Copy activity properties

For a full list of sections and properties available for defining activities, see the Pipelines article. This section provides a list of properties supported by Web table source.

Web table as source

To copy data from Web table, set the source type in the copy activity to WebSource, no additional properties are supported.

Example:

"activities":[
    {
        "name": "CopyFromWebTable",
        "type": "Copy",
        "inputs": [
            {
                "referenceName": "<Web table input dataset name>",
                "type": "DatasetReference"
            }
        ],
        "outputs": [
            {
                "referenceName": "<output dataset name>",
                "type": "DatasetReference"
            }
        ],
        "typeProperties": {
            "source": {
                "type": "WebSource"
            },
            "sink": {
                "type": "<sink type>"
            }
        }
    }
]

Get index of a table in an HTML page

To get the index of a table which you need to configure in dataset properties, you can use e.g. Excel 2016 as the tool as follows:

  1. Launch Excel 2016 and switch to the Data tab.
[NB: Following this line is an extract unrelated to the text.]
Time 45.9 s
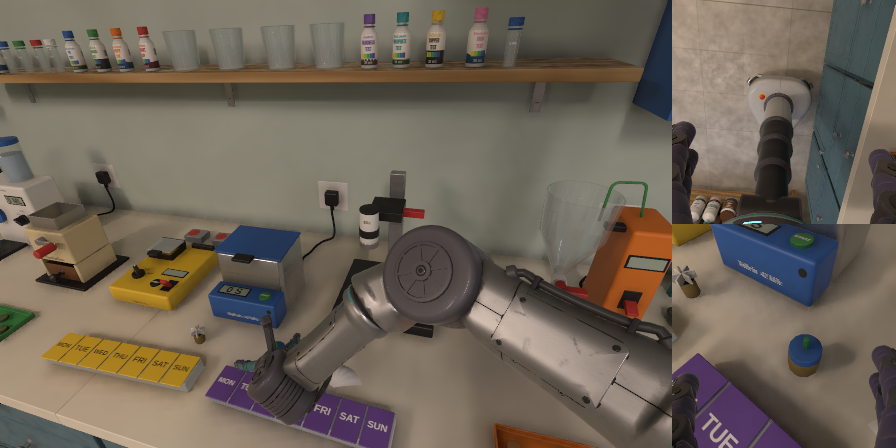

  2. Click New Query on the toolbar, point to From Other Sources and click From Web.

    Power Query menu

  3. In the From Web dialog box, enter URL that you would use in linked service JSON (for example: https://en.wikipedia.org/wiki/) along with path you would specify for the dataset (for example: AFI%27s_100_Years...100_Movies), and click OK.

    From Web dialog

    URL used in this example: https://en.wikipedia.org/wiki/AFI%27s_100_Years...100_Movies

  4. If you see Access Web content dialog box, select the right URL, authentication, and click Connect.

    Access Web content dialog box

  5. Click a table item in the tree view to see content from the table and then click Edit button at the bottom.

    Navigator dialog

  6. In the Query Editor window, click Advanced Editor button on the toolbar.

    Advanced Editor button

  7. In the Advanced Editor dialog box, the number next to "Source" is the index.

    Advanced Editor - Index

If you are using Excel 2013, use Microsoft Power Query for Excel to get the index. See Connect to a web page article for details. The steps are similar if you are using Microsoft Power BI for Desktop.

Lookup activity properties

To learn details about the properties, check Lookup activity.

For a list of data stores supported as sources and sinks by the copy activity, see supported data stores.